Si monseñor Óscar Arnulfo Romero no hubiera sido asesinado el 24 de marzo de 1980, este 15 de agosto hubiera celebrado sus 92 años. La gente que lo extraña y que lo siguió conmemoró su natalicio, como han hecho con los suyos otras miles de familias que perdieron a sus seres queridos en la guerra.
Para cientos de personas de San Vicente y Chalatenango, este mes de agosto es especial no sólo por la celebración del Divino Salvador del Mundo o por el recuerdo de monseñor Romero, sino también por el aniversario de la muerte de sus seres queridos en esos años de conflicto armado.
El 22 de agosto de 1982, más de doscientos campesinos fueron masacrados por el batallón Atlacatl en el lugar conocido como "El Calabozo" del río Amatitán, en San Vicente. Los militares ya habían sembrado el luto en San Esteban Catarina, Santa Clara y San Lorenzo en el mismo departamento del país. Actualmente, de los dos responsables de esa operación, sólo vive Sigifredo Ochoa Pérez, quien se desempeña como embajador salvadoreño en Honduras.
Por desgracia, esa no es la única matanza que se conmemora en este mes. Dos años después de El Calabozo, el 30 de agosto de 1984, no menos de cincuenta personas fueron brutalmente asesinadas en el río Gualsinga de Chalatenango. Esta masacre no solo es similar a la otra porque ocurrió en el mismo mes y en un río, sino porque el victimario fue también el batallón Atlacatl.
A veinte años del asesinato de los jesuitas y sus colaboradoras, veintinueve del magnicidio de Monseñor Romero, veintisiete de la mazacre de El Calabozo y veinticinco de la matanza en el río Gualsinga, los argumentos para impedir que se haga justicia siguen siendo los mismos.
Mientras los responsables siguen en la impunidad, algunos gozando de un buen nombre, ocupando cargos públicos, opinando, dirigiendo los destinos del país y disfrutando de beneficios económicos, políticos y sociales, las víctimas siguen sufriendo, esperando que alguien les pida perdón por robarles años de convivencia con sus seres queridos.
A quienes sufrieron la locura de sus victimarios, también les han querido robar la esperanza de justicia. Nadie les pide su opinión y no se les ha permitido incidir en el destino del país. A muchos de ellos y ellas ni siquiera les han dado la oportunidad de saber dónde están los restos de sus amigos, amigas y familiares.

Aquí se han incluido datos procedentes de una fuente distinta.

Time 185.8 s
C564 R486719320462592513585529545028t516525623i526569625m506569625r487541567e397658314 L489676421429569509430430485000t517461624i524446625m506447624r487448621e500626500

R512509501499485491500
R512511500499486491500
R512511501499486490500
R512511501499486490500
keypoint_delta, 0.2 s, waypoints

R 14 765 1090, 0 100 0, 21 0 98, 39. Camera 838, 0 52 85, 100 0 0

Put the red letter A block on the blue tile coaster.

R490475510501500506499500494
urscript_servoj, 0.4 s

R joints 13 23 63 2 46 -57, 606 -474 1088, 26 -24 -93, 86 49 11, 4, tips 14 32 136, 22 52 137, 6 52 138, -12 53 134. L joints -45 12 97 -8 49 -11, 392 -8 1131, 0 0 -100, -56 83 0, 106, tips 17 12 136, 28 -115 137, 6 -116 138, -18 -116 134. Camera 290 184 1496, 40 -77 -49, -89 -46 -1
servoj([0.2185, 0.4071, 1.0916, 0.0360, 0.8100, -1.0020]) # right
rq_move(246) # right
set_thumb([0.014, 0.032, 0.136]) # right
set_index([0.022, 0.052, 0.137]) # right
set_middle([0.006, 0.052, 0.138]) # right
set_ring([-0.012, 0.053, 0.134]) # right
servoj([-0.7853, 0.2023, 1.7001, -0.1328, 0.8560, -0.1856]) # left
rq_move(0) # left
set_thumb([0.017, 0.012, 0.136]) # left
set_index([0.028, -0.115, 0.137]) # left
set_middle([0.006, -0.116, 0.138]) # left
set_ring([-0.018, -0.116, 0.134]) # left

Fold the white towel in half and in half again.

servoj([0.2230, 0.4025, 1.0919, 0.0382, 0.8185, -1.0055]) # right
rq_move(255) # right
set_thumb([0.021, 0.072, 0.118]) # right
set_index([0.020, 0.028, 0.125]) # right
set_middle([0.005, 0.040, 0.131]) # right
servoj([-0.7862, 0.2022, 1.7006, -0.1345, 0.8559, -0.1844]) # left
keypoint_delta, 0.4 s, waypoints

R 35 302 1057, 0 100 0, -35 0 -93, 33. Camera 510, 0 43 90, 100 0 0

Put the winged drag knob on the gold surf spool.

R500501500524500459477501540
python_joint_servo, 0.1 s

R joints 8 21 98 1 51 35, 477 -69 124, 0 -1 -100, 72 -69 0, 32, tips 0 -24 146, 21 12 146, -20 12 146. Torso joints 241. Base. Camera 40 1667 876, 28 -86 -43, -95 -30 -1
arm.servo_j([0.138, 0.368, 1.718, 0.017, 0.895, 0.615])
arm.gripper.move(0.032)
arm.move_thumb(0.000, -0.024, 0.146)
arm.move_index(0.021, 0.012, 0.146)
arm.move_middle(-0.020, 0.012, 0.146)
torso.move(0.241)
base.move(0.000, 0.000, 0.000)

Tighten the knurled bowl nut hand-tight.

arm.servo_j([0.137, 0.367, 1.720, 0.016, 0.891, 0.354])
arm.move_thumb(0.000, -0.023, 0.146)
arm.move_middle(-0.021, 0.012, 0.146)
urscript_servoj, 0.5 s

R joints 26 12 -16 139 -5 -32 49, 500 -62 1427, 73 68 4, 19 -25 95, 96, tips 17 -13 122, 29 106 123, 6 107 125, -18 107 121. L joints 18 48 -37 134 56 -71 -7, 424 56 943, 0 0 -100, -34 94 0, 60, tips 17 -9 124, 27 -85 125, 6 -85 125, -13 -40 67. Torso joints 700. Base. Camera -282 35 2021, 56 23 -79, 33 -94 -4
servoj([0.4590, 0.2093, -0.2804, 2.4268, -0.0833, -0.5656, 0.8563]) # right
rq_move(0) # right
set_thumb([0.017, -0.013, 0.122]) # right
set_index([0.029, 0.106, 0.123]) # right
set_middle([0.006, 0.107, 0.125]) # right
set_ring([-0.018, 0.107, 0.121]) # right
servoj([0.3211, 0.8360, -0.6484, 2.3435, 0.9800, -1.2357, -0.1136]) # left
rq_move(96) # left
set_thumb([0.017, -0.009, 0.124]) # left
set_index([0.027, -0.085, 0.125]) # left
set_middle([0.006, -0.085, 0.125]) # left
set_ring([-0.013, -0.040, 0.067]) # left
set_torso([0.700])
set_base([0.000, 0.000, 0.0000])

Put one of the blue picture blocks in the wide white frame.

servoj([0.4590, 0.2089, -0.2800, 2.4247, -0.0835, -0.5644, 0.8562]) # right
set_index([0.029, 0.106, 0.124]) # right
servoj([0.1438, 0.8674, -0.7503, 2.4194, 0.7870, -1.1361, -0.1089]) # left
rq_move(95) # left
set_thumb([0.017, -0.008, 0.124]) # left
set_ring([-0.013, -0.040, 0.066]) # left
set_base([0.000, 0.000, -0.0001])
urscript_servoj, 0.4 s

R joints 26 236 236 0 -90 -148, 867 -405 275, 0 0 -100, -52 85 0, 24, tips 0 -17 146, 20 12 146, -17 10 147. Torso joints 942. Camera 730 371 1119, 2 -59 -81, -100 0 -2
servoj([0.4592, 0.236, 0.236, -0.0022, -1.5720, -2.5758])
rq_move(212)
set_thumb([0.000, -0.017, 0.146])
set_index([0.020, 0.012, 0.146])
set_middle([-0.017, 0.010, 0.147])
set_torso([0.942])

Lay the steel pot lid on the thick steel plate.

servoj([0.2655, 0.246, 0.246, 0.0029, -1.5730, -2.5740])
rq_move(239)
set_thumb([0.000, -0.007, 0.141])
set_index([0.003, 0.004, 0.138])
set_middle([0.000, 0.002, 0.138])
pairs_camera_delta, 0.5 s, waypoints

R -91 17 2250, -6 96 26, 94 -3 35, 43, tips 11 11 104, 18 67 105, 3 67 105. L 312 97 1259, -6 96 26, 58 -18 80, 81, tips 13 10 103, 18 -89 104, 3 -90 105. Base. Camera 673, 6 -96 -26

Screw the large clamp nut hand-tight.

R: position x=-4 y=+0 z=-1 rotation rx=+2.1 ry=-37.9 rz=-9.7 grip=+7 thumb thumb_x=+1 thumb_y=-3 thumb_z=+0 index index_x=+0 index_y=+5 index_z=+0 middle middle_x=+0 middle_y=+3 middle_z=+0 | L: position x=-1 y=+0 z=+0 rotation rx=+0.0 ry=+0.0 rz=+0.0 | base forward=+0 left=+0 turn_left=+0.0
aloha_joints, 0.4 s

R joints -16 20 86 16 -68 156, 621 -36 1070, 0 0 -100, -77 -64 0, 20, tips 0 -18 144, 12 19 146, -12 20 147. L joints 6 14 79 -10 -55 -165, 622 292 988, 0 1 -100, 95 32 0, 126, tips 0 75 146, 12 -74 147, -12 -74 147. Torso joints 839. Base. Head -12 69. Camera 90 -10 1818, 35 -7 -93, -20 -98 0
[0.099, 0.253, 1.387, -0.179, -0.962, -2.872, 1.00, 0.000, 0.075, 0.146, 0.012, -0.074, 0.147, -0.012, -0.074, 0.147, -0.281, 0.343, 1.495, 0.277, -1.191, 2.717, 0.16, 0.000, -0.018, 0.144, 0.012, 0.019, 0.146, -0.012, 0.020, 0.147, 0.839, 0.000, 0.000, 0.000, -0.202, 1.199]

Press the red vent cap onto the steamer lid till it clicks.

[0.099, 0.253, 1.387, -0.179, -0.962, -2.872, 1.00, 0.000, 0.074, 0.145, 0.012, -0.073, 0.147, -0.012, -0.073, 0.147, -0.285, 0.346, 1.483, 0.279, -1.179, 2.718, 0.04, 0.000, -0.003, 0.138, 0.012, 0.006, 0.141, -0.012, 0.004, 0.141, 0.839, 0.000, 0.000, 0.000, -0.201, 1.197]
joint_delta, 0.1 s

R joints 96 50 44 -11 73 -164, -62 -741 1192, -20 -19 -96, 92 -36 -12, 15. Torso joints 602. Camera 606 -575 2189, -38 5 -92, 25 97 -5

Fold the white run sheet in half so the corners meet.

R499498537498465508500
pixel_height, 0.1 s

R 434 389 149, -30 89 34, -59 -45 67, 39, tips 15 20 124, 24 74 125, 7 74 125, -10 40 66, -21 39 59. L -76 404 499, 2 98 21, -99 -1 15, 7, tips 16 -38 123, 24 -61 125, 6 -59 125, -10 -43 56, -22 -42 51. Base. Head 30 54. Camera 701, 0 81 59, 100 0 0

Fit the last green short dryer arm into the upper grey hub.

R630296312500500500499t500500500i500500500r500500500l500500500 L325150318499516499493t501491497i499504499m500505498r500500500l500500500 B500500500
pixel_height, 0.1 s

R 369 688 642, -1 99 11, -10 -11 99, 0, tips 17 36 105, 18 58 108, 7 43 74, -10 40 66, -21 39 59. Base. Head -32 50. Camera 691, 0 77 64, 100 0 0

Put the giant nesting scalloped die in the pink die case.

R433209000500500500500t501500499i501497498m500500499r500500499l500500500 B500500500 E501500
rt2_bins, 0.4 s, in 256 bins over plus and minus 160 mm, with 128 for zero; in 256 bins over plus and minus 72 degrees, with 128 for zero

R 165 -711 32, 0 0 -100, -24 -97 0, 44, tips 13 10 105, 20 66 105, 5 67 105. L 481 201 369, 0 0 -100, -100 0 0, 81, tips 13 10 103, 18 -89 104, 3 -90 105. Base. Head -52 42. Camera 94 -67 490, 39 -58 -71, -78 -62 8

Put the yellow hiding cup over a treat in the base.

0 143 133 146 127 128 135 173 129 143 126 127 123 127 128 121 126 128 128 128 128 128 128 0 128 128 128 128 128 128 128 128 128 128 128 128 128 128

Hasta ahora, quienes se han pronunciado en contra de derogar la amnistía, de que se conozca la verdad y de que se pida perdón han sido militares, activos o en retiro, y políticos, algunos de los cuales algo deben y temen. Auguran confrontación y peligro para el país si esto ocurre. Auguran o amenazan, quién sabe. Lo cierto es que nadie les ha preguntado a las víctimas su opinión sobre la amnistía.
La solidaridad no sólo es un valor humano, también divino. Ser solidario con las víctimas implica ponerse de su lado sin importar las consecuencias. Eso hizo Jesucristo y por eso sufrió la irracionalidad de su tiempo hasta ser una víctima de esta. ¿Al lado de quién debe ponerse entonces la humanidad, de las víctimas o de los victimarios? Esa decisión define quien opta o no por la vida.